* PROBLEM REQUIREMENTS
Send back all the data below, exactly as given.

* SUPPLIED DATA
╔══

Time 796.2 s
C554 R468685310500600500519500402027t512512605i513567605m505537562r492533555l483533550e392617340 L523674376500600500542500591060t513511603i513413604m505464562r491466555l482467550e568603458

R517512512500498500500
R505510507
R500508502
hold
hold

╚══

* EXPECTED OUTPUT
Time 796.2 s
C554 R468685310500600500519500402027t512512605i513567605m505537562r492533555l483533550e392617340 L523674376500600500542500591060t513511603i513413604m505464562r491466555l482467550e568603458

R517512512500498500500
R505510507
R500508502
hold
hold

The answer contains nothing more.